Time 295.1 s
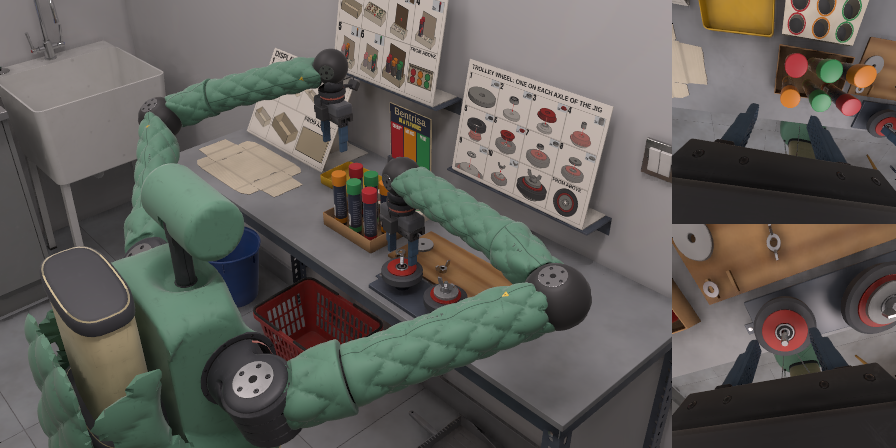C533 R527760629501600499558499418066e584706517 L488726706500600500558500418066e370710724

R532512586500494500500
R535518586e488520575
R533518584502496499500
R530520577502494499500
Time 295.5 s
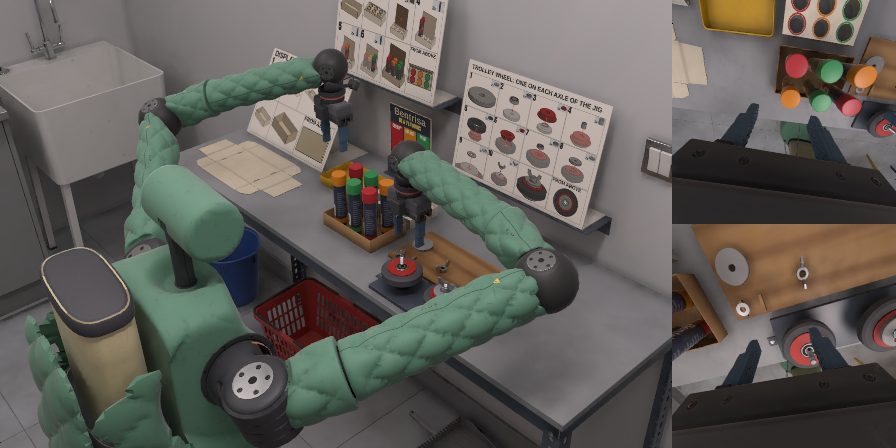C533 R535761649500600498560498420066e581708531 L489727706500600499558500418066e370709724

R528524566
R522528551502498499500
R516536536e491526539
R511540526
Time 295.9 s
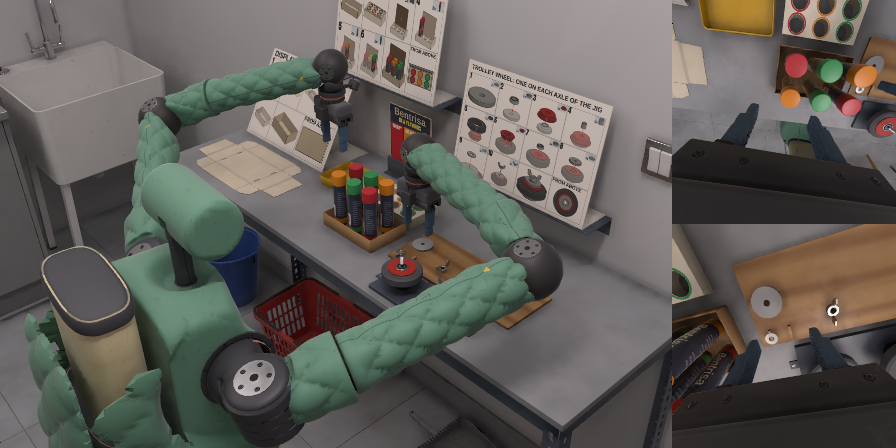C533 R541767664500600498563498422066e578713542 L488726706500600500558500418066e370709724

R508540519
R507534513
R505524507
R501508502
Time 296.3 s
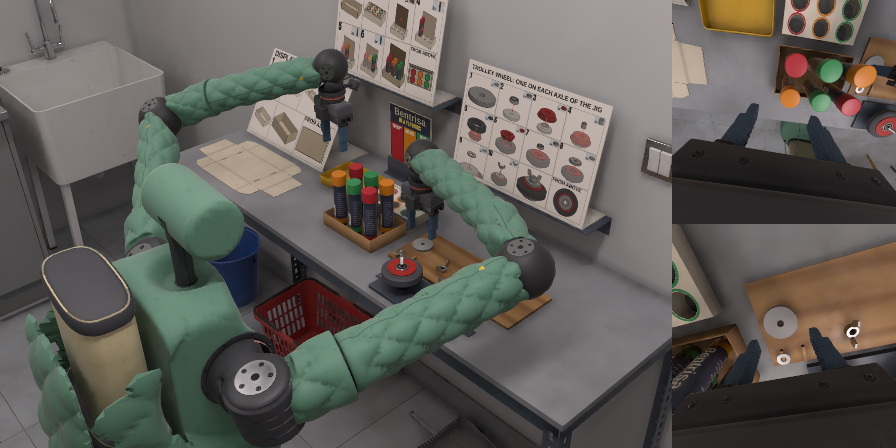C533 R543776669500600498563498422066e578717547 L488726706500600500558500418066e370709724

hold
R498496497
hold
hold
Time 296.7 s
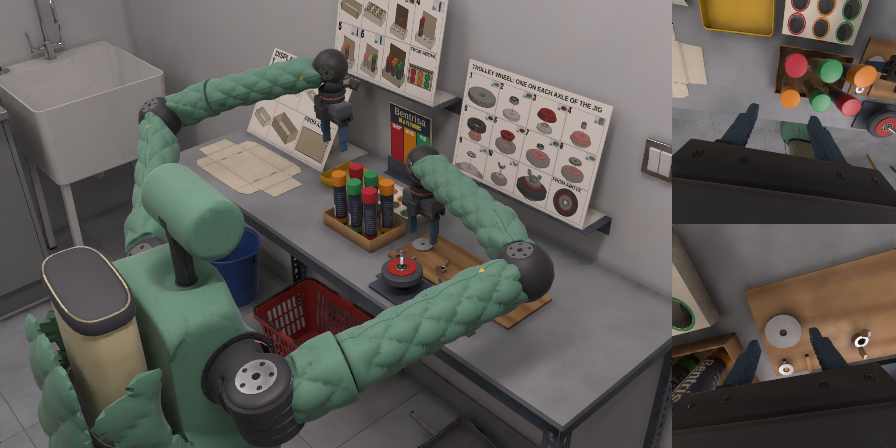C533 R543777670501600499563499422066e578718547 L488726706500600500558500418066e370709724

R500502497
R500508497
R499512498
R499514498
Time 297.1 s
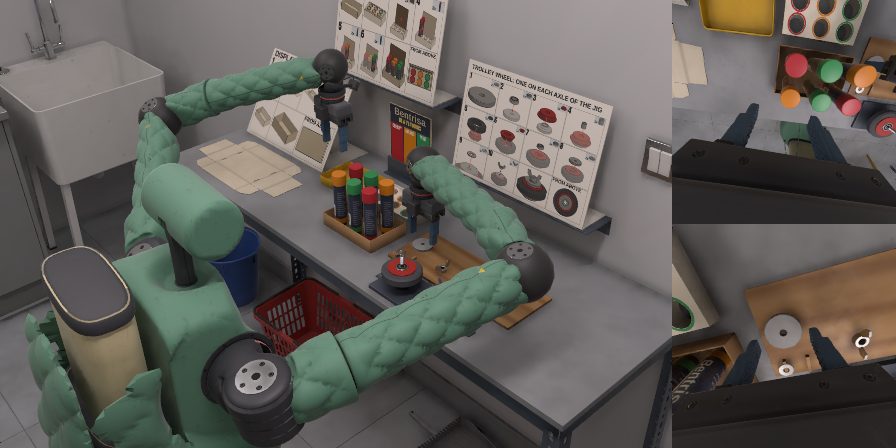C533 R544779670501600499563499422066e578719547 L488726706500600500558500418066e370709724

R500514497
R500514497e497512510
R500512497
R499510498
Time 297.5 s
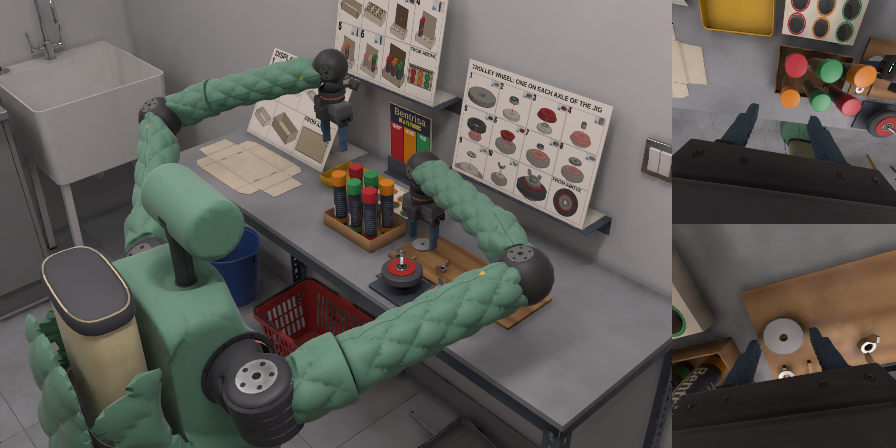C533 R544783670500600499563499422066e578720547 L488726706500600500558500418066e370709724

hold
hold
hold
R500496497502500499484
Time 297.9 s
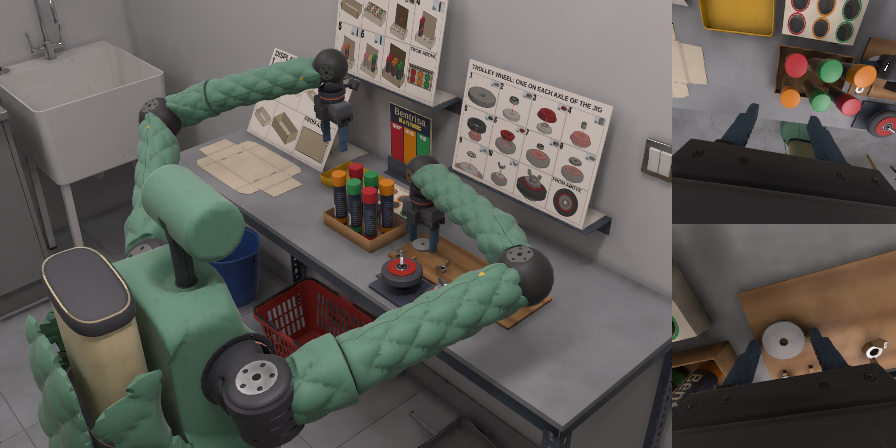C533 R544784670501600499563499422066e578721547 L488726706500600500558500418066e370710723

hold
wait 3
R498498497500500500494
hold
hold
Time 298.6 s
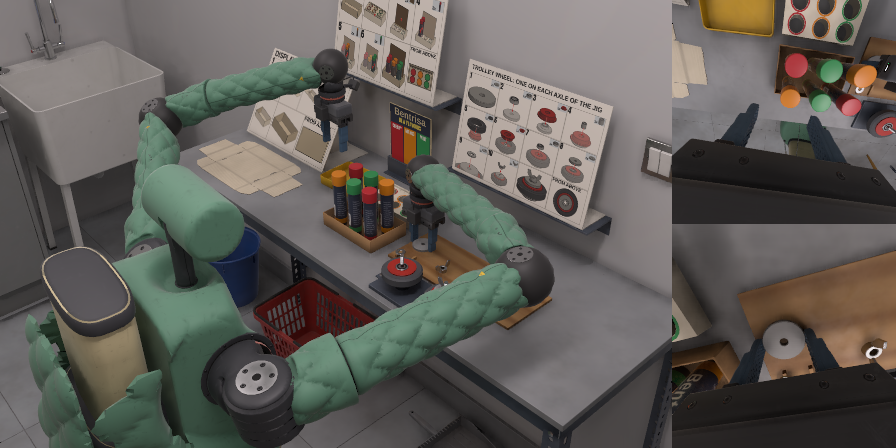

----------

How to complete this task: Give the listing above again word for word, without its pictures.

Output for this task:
Time 295.1 s
C533 R527760629501600499558499418066e584706517 L488726706500600500558500418066e370710724

R532512586500494500500
R535518586e488520575
R533518584502496499500
R530520577502494499500
Time 295.5 s
C533 R535761649500600498560498420066e581708531 L489727706500600499558500418066e370709724

R528524566
R522528551502498499500
R516536536e491526539
R511540526
Time 295.9 s
C533 R541767664500600498563498422066e578713542 L488726706500600500558500418066e370709724

R508540519
R507534513
R505524507
R501508502
Time 296.3 s
C533 R543776669500600498563498422066e578717547 L488726706500600500558500418066e370709724

hold
R498496497
hold
hold
Time 296.7 s
C533 R543777670501600499563499422066e578718547 L488726706500600500558500418066e370709724

R500502497
R500508497
R499512498
R499514498
Time 297.1 s
C533 R544779670501600499563499422066e578719547 L488726706500600500558500418066e370709724

R500514497
R500514497e497512510
R500512497
R499510498
Time 297.5 s
C533 R544783670500600499563499422066e578720547 L488726706500600500558500418066e370709724

hold
hold
hold
R500496497502500499484
Time 297.9 s
C533 R544784670501600499563499422066e578721547 L488726706500600500558500418066e370710723

hold
wait 3
R498498497500500500494
hold
hold
Time 298.6 s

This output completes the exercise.